U.S. lawyers for the South Florida business owners, whose homes and offices have been the subject of search warrants, have said that while they were involved in a plan to replace Moïse with an interim leader in a peaceful transition of power, they had no knowledge of a plot to kill or violently overthrow him. Solages, Vincent and Sanon have also professed their innocence directly. After turning themselves in, Solages and Vincent, a former DEA informant, told Haitian authorities that their mission was not to kill Moïse but to arrest him and install Sanon as interim president.
Both the FBI and Homeland Security Investigations are conducting their own probes, looking at the involvement of the two companies, their owners and the three jailed Haitian Americans, all of whom lived in South Florida before traveling to Port-au-Prince early last year ahead of the slaying. The question is to what extent Palacios’ arrest connects to the broader ongoing U.S. probe and whether it might help FBI and Homeland Security agents build a strong case.

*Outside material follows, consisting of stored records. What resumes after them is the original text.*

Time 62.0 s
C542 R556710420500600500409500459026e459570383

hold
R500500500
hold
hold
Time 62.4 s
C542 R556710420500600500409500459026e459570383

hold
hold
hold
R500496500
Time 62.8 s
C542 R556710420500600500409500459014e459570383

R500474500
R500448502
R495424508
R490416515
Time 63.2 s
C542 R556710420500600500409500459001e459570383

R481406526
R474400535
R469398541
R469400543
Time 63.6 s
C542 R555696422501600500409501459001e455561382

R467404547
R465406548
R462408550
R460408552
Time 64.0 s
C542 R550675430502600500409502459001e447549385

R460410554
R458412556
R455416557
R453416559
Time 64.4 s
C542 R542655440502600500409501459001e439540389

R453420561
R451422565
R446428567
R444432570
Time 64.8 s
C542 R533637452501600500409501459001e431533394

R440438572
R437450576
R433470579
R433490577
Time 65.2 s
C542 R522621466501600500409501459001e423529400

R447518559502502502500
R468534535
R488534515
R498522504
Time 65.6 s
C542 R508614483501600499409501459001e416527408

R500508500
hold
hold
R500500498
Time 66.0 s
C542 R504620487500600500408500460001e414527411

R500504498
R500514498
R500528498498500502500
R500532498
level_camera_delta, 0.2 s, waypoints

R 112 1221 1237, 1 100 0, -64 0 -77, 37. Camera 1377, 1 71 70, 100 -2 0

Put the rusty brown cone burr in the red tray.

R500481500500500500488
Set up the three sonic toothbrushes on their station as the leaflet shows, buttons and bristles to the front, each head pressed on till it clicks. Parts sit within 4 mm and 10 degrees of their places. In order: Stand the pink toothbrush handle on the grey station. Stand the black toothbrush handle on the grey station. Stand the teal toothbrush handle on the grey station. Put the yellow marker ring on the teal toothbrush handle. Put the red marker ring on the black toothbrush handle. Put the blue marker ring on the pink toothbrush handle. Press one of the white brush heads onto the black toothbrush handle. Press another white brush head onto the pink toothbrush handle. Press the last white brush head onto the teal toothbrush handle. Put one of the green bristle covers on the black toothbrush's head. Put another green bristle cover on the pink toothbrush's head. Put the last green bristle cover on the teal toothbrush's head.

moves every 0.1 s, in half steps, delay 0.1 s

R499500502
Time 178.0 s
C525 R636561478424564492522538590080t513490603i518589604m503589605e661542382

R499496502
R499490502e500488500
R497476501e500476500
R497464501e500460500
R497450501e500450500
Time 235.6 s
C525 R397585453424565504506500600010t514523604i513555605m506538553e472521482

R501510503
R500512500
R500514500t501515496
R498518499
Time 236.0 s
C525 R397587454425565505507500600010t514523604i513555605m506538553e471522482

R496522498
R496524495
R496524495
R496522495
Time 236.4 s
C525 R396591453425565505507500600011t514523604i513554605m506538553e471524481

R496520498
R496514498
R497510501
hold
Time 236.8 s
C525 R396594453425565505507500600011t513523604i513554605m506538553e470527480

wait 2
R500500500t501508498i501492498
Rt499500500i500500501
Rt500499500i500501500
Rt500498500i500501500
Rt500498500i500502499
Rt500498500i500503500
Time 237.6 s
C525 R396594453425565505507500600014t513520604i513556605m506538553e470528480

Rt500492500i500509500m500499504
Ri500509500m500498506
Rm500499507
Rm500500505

The way Palacios arrived in the United States is not unusual. U.S. law enforcement agencies sometimes seek to circumvent the lengthy process of extradition — with the cooperation of foreign governments — when a suspect is in transit. Haiti’s government had filed an INTERPOL Red Notice, an international alert, on Oct. 21, 2021, after Palacios’ Jamaica arrest.
Palacios had surrendered in Jamaica in October. He was among several suspects on the run after Moïse’s murder. One of the suspects, Haitian-Palestinian businessman Samir Handal, was detained in Turkey after arriving in Istanbul from Miami. His ultimate destination was Jordan. His family in Miami says he is innocent and that authorities knew his whereabouts all along. He is currently the subject of a Haitian government extradition request.